I have also been doing a lot of walking too (approx 5 miles a day).

Although I still blog on the neuropsychology of addiction on my other blog (kinda alcoholic having two blogs isn’t it?) http://insidethealcoholicbrain.com/ my heart and soul is moving noticeably back into the world of recovery and doing recovery.

My head has been learning what my heart knows already.

Not just turning up at a meeting and sharing my experience and insights but also doing low level service, like always helping clear up after the meeting, stacking chairs, moving tables etc.

I have also enjoyed talking to newcomers.

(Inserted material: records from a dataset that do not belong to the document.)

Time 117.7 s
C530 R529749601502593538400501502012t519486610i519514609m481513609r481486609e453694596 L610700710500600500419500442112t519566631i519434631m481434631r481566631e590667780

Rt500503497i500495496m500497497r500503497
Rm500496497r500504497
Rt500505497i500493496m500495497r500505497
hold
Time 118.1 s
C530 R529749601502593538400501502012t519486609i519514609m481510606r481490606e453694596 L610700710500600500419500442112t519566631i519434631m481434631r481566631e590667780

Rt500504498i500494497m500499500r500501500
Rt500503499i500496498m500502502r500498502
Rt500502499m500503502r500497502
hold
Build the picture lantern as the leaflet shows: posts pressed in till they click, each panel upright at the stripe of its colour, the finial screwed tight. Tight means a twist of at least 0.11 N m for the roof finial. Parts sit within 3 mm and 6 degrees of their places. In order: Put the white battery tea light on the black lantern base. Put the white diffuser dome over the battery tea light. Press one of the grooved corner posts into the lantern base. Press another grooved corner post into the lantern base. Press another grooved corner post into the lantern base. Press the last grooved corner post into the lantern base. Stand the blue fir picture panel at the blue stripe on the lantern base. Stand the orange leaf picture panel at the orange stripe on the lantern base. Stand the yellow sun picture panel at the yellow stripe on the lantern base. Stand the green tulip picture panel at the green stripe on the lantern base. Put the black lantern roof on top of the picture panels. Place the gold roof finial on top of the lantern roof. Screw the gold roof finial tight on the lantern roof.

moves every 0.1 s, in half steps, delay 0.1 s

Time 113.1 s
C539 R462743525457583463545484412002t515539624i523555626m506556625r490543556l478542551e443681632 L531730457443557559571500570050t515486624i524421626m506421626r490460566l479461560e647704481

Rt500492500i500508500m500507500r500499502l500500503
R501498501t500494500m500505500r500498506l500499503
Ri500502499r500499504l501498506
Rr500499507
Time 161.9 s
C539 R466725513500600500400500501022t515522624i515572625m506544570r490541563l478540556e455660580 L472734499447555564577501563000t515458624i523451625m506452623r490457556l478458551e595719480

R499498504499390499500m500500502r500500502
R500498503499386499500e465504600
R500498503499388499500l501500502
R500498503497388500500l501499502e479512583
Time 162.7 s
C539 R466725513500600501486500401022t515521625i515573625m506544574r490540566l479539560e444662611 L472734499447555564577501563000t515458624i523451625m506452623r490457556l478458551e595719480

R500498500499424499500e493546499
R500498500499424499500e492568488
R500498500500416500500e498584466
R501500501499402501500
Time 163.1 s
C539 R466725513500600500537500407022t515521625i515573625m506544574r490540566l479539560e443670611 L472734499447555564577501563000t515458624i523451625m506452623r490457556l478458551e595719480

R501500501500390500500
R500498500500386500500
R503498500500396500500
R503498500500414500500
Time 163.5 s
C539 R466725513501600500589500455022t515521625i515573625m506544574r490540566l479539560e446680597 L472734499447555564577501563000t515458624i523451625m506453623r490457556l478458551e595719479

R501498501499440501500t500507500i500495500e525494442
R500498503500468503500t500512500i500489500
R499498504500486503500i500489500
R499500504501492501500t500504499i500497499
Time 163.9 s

It has been fascinating meeting people where they are at.

Rather than using my memory banks to relate my stories of treatment and recovery,  I am more interested in their own spiritual journeys of self discovery.  I kinda feel excited for them.

It is always spiritually nourishing to see people suddenly get it, to see the light of recognition and acceptance of their condition start shining a new light in their eyes. The beginnings of psychic change and a spiritual awakening about their condition.

I go to chapel  but rarely see this type of transformation. Perhaps the people at mass aren’t as spiritually ill as us? I am not so sure sometimes.

I shared this with an earthling/normie who had some experience of 12 step groups and she agreed most enthusiastically that the conversions one sees in 12 step groups appears more profound than any she experienced in chapel.

It makes one think this – how is is that a hopeless drunk can suddenly be so dramatically altered in his or her views of the world and those in it. How come they can come to accept a higher power in their lives so readily? Almost as if they had some strange disposition towards this?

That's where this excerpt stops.